It’s become very clear to me that I am currently living as both a 15 and a 41 year old woman at the same time. I’m not going to say I’ve regressed because I truly believe that I have not yet been through this stage of development – I’m visiting it for the first time in many ways!
I knew when I started this blog that talking about the “Girl in the Mirror” was the right way to put it. I’m not sure I could have said why, exactly, but folks have asked why I’m saying girl and, I think, concerned that I’m not giving myself credit as a grown woman. I actually see it as somewhat the opposite. As I shoved away painful parts of adolescence – namely, my weight and the whole world of attraction and relationship – I seized on growing up quickly in other areas. I was a rock-solid friend and emotional pillar. I developed a leadership style, a work ethic, a cultural outlook. In my 20s, I fell up the career ladder at the University of Maryland. I taught an honors class in leadership and developed a full set of consulting and facilitation skills. I looked at the world of opera and made decisions to go in my own direction, lining up with my own way of contributing to the world. I got a grip on my finances, well, after graduate school! I paid attention to retirement savings. I am the worldly friend. The wise friend. The one with great advice and, oh, so balanced. I give myself plenty of credit as a woman.
I have not ever given the 15 year old any credit and barely any time to do the things that 15 year olds do. I have not flailed around in the throws of emotion. I have not acted impulsively or selfishly. I have not felt lost or naive or innocent or incompetent. There was no sowing of wild oats. There was not even a casual scattering of oats. In fact, I’m pretty sure that I was decidedly in denial that I was in possession of any oats.
So, imagine my surprise when this hurt and confused 15-year-old comes roaring out of me a year ago and starts demanding and flailing around in my perfectly crafted 41-year-old life. At first, I shoved and ridiculed and railed against her. I didn’t give her any credit or any time. But she was not going to be denied. And it was my veil of control and maturity that made it impossible for her to be heard. So she had to shout…at me and, through me, at the people that I love. And she wreaked havoc on my body and on my heart. And she got her way. And I, the 41-year-old, have had to try to make sense of the mess that she made, live my adult life as best as can through it all, and find ways for her to be here and have a voice while she needs it. So, my current thinking is that it’s best to be in conversation with this 15-year-old rather than at war with her. My parents probably have some fabulous advice about that.
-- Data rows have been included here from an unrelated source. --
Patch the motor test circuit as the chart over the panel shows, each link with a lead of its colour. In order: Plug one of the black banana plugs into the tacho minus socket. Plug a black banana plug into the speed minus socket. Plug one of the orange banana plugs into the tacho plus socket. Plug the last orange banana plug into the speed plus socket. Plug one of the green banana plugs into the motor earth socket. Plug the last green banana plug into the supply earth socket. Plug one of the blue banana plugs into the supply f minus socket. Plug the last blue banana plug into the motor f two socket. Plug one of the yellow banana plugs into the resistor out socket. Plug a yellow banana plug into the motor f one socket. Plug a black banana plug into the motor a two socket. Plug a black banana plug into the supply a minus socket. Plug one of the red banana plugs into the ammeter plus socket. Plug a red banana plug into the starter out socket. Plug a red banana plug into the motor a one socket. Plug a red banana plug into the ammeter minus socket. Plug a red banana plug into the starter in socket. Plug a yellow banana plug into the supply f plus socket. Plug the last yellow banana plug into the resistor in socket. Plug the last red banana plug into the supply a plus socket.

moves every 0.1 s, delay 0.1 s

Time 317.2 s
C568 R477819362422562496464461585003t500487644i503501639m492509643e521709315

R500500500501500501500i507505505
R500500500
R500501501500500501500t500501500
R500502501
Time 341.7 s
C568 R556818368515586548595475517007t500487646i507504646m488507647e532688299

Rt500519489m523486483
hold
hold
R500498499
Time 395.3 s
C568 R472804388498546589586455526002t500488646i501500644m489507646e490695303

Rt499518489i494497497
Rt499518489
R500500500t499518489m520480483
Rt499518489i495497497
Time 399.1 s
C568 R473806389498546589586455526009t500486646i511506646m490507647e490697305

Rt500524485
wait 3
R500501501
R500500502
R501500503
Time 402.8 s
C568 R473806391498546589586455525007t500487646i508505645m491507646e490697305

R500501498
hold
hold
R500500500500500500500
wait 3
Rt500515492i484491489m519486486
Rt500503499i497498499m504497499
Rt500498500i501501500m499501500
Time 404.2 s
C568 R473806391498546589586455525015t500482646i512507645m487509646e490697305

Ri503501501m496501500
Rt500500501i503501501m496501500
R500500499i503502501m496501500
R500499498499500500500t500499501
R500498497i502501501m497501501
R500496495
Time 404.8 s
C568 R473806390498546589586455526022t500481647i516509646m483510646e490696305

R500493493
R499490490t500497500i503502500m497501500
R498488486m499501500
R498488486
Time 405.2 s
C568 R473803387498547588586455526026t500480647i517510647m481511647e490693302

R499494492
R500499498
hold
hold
About when I was 15 (or somewhere in there), I pulled a chair out from under Amy Wellington – a girl that I was becoming friends with. It was a stupid prank and meant to be funny and, instead, I found that I had been hurtful and mean. Amy (and her parents) were angry and our friendship stopped there. I was so confused that it had happened that way – and dismayed and sorry. And I didn’t really have words (except to apologize) to explain why I thought it would be funny. It certainly seemed ridiculous when I went to explain it. These are things that 15-year-olds do. And it’s way harder to find myself in the same position as a grown woman without words (except sorry) to explain how I pulled the chair out from underneath us. But I understand that my 15-year-old needs to go through some awkward, insecure, flailing stages. Everyone needs to go through their stages or they won’t ever fully grow. And I understand that not having things so perfectly, maturely, wrapped up is a much more authentic (and, actually…MATURE, by definition) way to live.
That doesn’t mean that it’s any easier…and especially on the days when I don’t really LIKE my 15-year-old self. I think, however, that I’ve heard many many parents say how much they love their teenagers even on the days that they don’t like them. And she does need a whole heap of love right now. And I’ve got to be first in line to give it.